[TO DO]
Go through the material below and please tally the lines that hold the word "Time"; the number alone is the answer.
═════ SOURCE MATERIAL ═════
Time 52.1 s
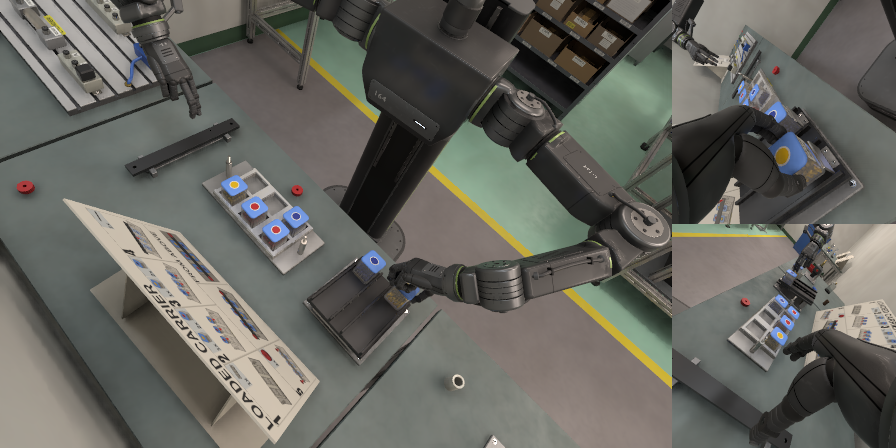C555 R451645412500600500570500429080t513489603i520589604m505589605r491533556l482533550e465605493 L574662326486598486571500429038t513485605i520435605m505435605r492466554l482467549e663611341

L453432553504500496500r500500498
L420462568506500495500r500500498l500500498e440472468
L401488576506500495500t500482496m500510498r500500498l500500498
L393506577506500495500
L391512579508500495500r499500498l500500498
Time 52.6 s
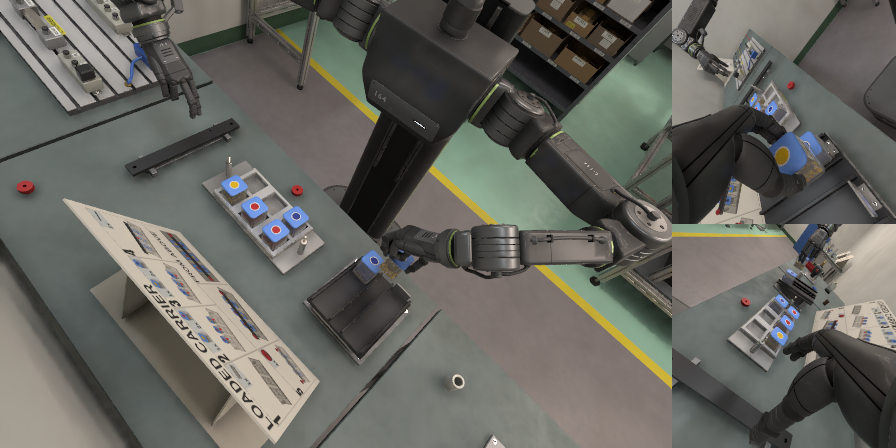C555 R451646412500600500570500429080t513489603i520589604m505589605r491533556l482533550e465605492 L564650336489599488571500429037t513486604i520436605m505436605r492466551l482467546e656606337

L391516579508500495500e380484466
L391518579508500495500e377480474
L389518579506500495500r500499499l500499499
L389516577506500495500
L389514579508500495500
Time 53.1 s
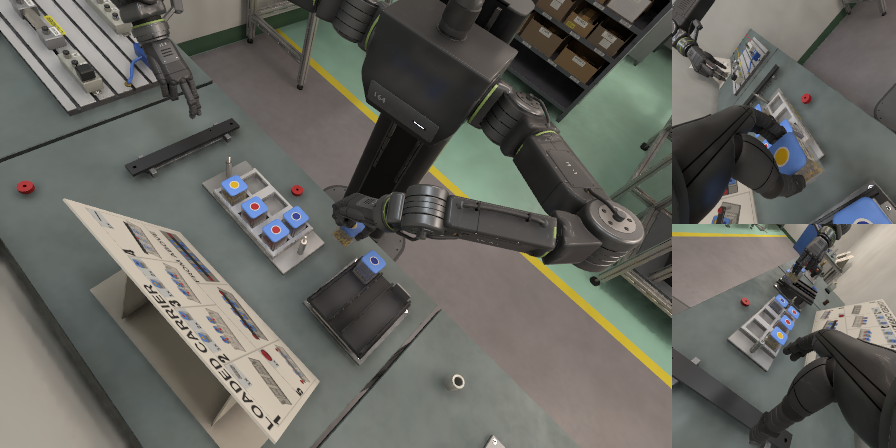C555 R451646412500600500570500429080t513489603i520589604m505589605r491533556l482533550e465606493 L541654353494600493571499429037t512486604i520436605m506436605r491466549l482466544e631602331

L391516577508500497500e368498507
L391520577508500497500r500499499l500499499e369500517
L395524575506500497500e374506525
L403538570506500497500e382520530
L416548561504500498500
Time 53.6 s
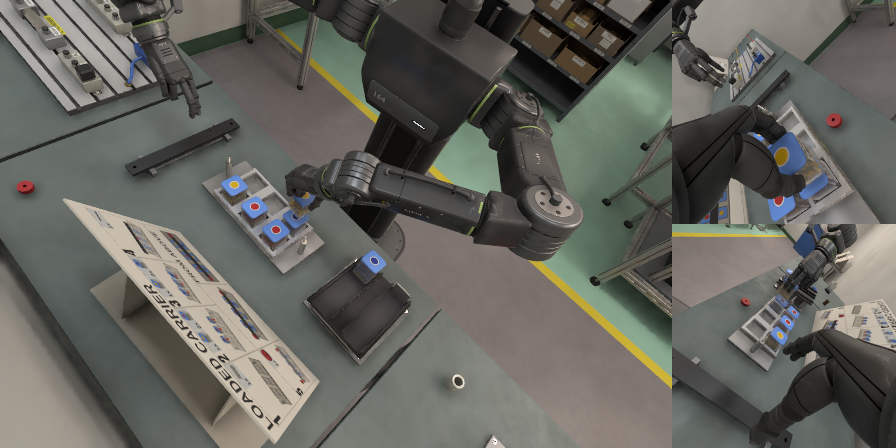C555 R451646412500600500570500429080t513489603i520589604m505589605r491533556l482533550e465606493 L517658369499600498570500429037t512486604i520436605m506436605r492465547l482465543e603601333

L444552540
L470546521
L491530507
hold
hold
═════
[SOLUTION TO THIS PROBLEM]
4